O que pode acontecer com alunos que fizeram lista sexual no Cruzeiro
Caso é investigado como injúria, difamação, cyberbullying e constrangimento de adolescentes
A Polícia Civil investiga estudantes do Colégio Cruzeiro, em Jacarepaguá, na Zona Sudoeste do Rio de Janeiro, suspeitos de criar e compartilhar uma lista on-line que classificava alunas de maneira pejorativa. O caso é apurado como atos infracionais análogos aos crimes de injúria, difamação, submissão de criança ou adolescente a vexame ou constrangimento e cyberbullying.
Cerca de 65 alunas menores de idade foram vítimas de comentários como “GOAT” (sigla em inglês para “a melhor de todos os tempos”), “Comeria no lucro”, “Bêbado vai”, “Me arrependi depois” e “Nem olharia”.
Como os envolvidos têm menos de 18 anos, eles não respondem criminalmente como adultos.

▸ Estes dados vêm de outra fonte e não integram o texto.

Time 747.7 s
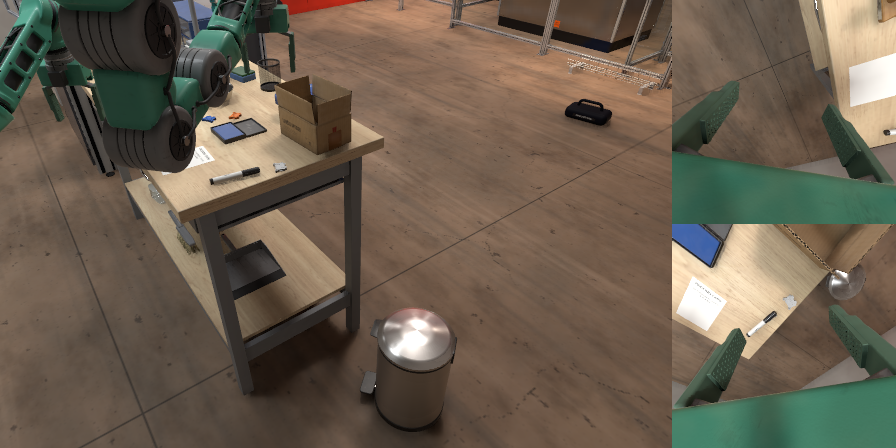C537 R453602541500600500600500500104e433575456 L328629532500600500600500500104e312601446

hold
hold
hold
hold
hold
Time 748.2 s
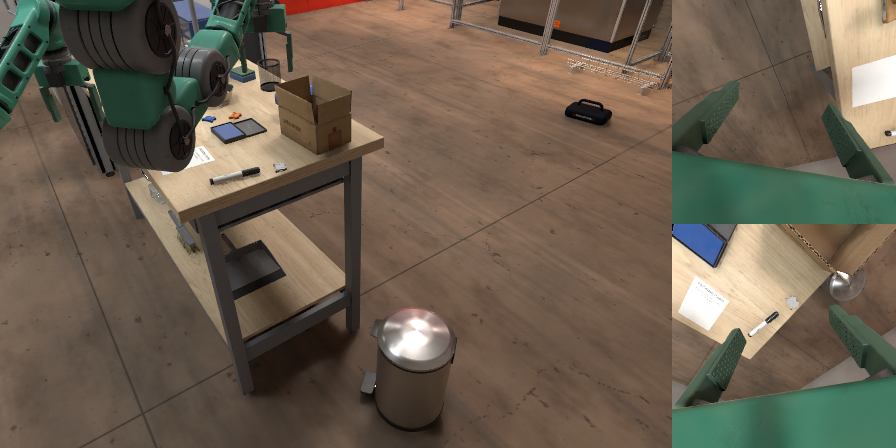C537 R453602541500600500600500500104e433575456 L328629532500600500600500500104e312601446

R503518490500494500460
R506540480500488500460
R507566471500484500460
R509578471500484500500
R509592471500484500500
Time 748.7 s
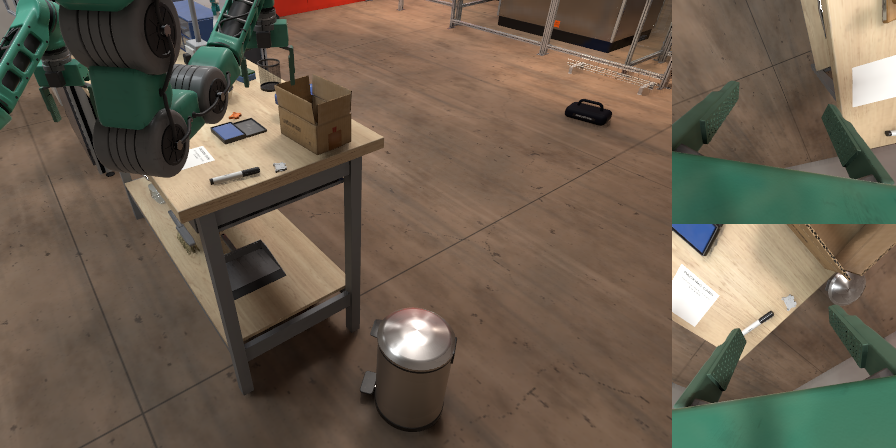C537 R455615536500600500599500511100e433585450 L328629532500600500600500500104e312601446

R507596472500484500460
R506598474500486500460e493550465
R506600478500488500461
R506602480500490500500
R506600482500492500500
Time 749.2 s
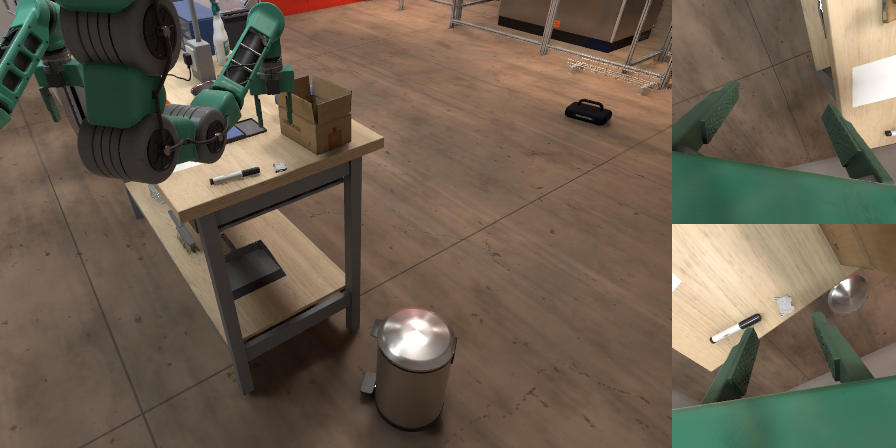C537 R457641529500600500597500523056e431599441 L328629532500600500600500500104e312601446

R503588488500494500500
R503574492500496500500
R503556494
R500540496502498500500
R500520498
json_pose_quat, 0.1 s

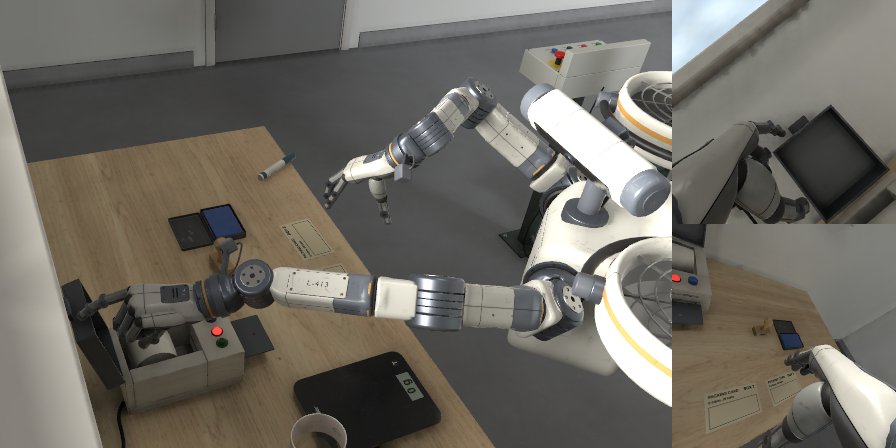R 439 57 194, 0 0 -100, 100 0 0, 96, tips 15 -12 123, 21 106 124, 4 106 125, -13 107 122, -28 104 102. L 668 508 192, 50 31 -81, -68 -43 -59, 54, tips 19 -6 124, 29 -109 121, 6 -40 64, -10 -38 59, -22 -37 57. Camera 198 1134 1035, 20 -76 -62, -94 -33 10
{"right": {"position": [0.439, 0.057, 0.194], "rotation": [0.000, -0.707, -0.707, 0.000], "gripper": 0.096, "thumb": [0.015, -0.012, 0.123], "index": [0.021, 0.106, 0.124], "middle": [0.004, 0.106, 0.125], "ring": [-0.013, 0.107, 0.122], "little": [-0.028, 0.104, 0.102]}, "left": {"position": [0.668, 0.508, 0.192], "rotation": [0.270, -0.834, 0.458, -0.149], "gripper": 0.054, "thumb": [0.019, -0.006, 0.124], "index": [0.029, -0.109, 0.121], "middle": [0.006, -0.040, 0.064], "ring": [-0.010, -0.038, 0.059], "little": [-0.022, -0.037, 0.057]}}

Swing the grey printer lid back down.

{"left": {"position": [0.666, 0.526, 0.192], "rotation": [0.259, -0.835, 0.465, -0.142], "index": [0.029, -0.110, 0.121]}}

Pelo Estatuto da Criança e do Adolescente (ECA), jovens podem ser responsabilizados pela prática de atos infracionais, equivalentes a crimes ou contravenções penais.
A investigação busca identificar quem criou a lista, quem participou da elaboração, quem compartilhou o conteúdo e qual foi o grau de envolvimento de cada estudante.
O que está sendo investigado?
A Polícia Civil apura se as categorias atribuídas às estudantes configuram injúria, quando há ofensa à dignidade ou à honra da vítima por meio de insultos ou expressões depreciativas.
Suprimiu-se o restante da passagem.